Plugins in the form of a shared library should be in a subdirectory in %_libdir appropriate for the program. (Example: %_libdir/apache2/mod_alias.so).

In automake (since 0.25), the ${pkglibdir} variable is available for this purpose. It defaults to ${libdir}/${PACKAGE} and therefore may need to be overriden if the plugin is shipped in a tarball separate from the program's main source.

Plugins in the form of executables should be in a subdirectory in %_libexecdir appropriate for the program. (Example: %_libexecdir/cups/filter/pdftops).

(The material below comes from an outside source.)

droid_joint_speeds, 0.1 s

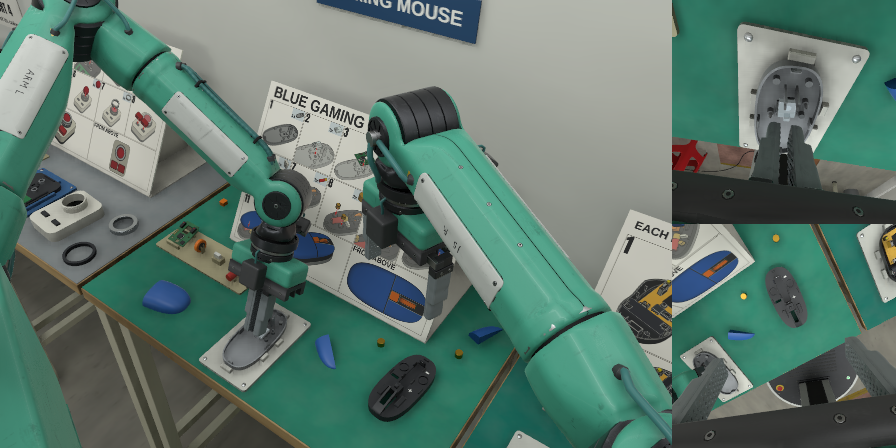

In automake (since 1.10b), the ${pkglibexecdir} variable is available for this purpose.

Hints

You should remember the following while trying to conform to this policy:

• There is no reason why a -devel package cannot provide development files for multiple shared library packages.
• There is no need to have a binary package that matches the source package name. In fact, you should avoid renaming the source package for different versions as we prefer to only have a single package version in the source repository.
• Dependencies on the shared library package result either from automatic dependencies created by rpm on the shared libraries if they are used, or from the single other case, the library -devel package, which should require the shared library package with a properly versioned requires.
• This policy and its enforcement only is about shared library packages and shared libraries placed in /%_lib or /usr/%_lib. Rules that apply to other parts are only best practices and policies for them may exist elsewhere.

Examples

The simplest example is a source package which builds a single shared library and development files (the zlib package matches this example). The resulting binary packages should be named libz1 and libz-devel with the following contents (file list shortened),

libz1:

/lib/libz.so.1
/lib/libz.so.1.2.3

libz-devel:

/usr/lib/libz.so
/usr/lib/libz.a
/usr/include/zlib.h
/usr/share/man/man3/zlib.3.gz
/usr/share/doc/packages/zlib/algorithm.txt

A more complicated example is if apart from the library and the development files there are also executables and documentation (the bzip2 package matches this example). There should be four packages (file list shortened),

libbz2-1:

/lib/libbz2.so.1
/lib/libbz2.so.1.0.0

libbz2-devel:

/usr/include/bzlib.h
/usr/lib/libbz2.so
/usr/lib/libbz2.a

bzip2:

/usr/bin/bzip2
/usr/share/man/man1/bzip2.1.gz

bzip2-doc:

/usr/share/doc/packages/bzip2-doc/manual.ps.gz

where documentation may be either merged into the binary package bzip2 or the development package libbz2-devel, if it is sufficiently small and related.

Another example is a library which depends on configuration or data files that can be shared with other versions of the library (the curl package matches this example). In this case, the config or data files should be split into a separate package and the shared library package should require that. For example, curl has the four packages libcurl4, libcurl-devel, curl and curl-ca-bundle (CA certificates required by libcurl4).